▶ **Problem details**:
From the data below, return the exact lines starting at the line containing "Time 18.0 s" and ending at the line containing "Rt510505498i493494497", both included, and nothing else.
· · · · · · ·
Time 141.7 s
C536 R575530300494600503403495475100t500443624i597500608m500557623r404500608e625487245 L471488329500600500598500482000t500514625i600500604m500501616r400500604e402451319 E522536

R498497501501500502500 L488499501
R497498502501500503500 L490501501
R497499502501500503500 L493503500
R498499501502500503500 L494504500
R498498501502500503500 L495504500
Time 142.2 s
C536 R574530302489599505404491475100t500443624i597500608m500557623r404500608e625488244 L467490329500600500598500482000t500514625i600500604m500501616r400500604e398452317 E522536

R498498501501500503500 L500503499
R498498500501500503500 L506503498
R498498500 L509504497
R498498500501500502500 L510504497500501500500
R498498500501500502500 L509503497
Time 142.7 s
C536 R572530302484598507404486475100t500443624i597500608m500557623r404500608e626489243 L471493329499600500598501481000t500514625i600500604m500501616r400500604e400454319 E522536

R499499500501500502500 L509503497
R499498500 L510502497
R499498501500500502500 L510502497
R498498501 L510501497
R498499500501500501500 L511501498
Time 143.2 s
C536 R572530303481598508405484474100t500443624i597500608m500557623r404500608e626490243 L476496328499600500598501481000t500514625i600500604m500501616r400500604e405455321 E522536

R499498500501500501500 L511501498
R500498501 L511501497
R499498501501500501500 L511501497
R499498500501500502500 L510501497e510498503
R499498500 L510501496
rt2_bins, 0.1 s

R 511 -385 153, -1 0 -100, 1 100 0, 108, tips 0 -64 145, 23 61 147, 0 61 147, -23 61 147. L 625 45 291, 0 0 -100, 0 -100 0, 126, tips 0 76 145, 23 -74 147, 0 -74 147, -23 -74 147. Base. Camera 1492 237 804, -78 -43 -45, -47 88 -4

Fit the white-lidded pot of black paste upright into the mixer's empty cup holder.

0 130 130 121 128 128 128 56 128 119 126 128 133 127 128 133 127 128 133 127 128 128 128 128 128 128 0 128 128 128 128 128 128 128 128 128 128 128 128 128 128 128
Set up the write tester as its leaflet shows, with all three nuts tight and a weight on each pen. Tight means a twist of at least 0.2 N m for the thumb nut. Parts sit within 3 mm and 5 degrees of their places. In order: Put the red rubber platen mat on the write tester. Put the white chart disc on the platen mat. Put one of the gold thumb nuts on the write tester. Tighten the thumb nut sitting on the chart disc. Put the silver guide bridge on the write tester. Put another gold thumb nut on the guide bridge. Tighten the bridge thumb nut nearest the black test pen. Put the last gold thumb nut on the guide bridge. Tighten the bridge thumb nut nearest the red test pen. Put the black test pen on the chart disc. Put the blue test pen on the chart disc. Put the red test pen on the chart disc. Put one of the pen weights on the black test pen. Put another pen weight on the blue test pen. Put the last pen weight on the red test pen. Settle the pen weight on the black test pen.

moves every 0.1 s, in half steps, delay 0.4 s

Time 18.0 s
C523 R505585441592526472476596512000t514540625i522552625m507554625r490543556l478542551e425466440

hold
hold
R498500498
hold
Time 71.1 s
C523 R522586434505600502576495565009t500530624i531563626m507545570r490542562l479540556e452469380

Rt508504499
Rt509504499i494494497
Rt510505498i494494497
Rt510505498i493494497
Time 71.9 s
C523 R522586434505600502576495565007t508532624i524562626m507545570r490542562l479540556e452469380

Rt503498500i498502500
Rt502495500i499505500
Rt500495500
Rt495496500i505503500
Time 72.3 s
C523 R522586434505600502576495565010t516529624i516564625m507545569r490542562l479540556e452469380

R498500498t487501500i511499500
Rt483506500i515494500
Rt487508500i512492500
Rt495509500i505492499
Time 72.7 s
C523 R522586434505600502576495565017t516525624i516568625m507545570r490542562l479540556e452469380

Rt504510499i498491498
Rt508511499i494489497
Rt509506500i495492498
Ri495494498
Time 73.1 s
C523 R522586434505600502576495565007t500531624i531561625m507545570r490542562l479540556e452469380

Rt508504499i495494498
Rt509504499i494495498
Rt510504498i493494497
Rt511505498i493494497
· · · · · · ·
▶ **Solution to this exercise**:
Time 18.0 s
C523 R505585441592526472476596512000t514540625i522552625m507554625r490543556l478542551e425466440

hold
hold
R498500498
hold
Time 71.1 s
C523 R522586434505600502576495565009t500530624i531563626m507545570r490542562l479540556e452469380

Rt508504499
Rt509504499i494494497
Rt510505498i494494497
Rt510505498i493494497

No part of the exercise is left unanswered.